Building a lexicon-grammar of frozen sentences of Portuguese : The inheritance problem revisited
Graça Fernandes (Universidade do Algarve, Portugal.)
A. Correia (Universidade do Algarve, Portugal.)
and Jorge Baptista (Universidade do Algarve, Portugal and LF – Spoken Language Systems Laboratory, Inesc-ID Lisboa, Lisbon, Portugal.
(jbaptis@ualg.pt)
Abstract
For some time, a small team of linguists has been building a lexicon‑grammar of frozen sentences (or idioms) of European Portuguese (Baptista et al. 2004), based on the theoretical and methodological principles of M. Gross (1982, 1996). At its current stage, this lexicon-grammar contains over 3,500, frequently used, frozen sentences, belonging to several formal classes, along with a detailed description of their syntactical properties. Before their application to real, large-sized corpora is possible, several linguistic issues must be addressed, including, for example, the (pre-) processing of compound tenses (M. Gross 1999a, b), insertions, word-order constraints, pronouns and negation, just to cite some few. Many of these aspects are dealt with in Intex v. 4.33 (Silberztein 2004: 180-190), by building lexical finite-state transducers from the lexicon-grammar tables, by way of a master graph where the sentence forms resulting from these phenomena are described.
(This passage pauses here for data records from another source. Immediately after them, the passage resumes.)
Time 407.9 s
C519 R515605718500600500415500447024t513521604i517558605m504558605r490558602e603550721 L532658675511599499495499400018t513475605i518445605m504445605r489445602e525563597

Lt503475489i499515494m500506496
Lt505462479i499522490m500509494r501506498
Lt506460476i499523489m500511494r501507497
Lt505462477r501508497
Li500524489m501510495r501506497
In this paper, we present briefly the current state of the lexicon‑grammar of Portuguese frozen sentences, in order to focus on the problem of inheritance of morphological features in the lexical analysis of these complex forms. Tagging frozen sentences implies to add them inflection values in as much the same way as to simple verbs. The problem becomes more complicated with compound tenses, where some form of calculus of the complex verb is required (Silberztein 2004:189-190). For languages with limited number of auxiliary constructions, compound tenses may not constitute a major problem. For Portuguese, however, there are a large number of auxiliaries which show non-trivial, complex, combinatorial patterns, making it necessary to deal with them before and independently from the lexical analysis of idioms. In other cases, it may also be interesting to state in the idiom’s tag certain inflection values resulting from long-distance constraints. For example, the gender-number values of some words in the frozen sentence, which depend on the gender-number values of one of its subject, may function as a clue to establish the subject-verb relation during syntactic analysis, especially in the context of anaphora resolution.
References
Baptista, J.; A. Correia; G. Fernandes. 2004. Frozen Sentences of Portuguese: Formal Descriptions for NLP. Workshop on Multiword Expressions: Integrating Processing, International Conference of the European Chapter of the Association for Computational Linguistics, Barcelona (Spain), July 26, 2004. ACL: Barcelona, pp. 72-79.
Gross, M. 1982. Une classification des phrases figées du français. Revue Québecoise de Linguistique 11-2:151-185. Montréal: UQAM.
Gross, M. 1996. Lexicon-Grammar. in Brown, K.; Miller, J. (Eds.). Concise Encyclopedia of Syntactic Theories. Oxford: Pergamon Press, pp. 224‑259.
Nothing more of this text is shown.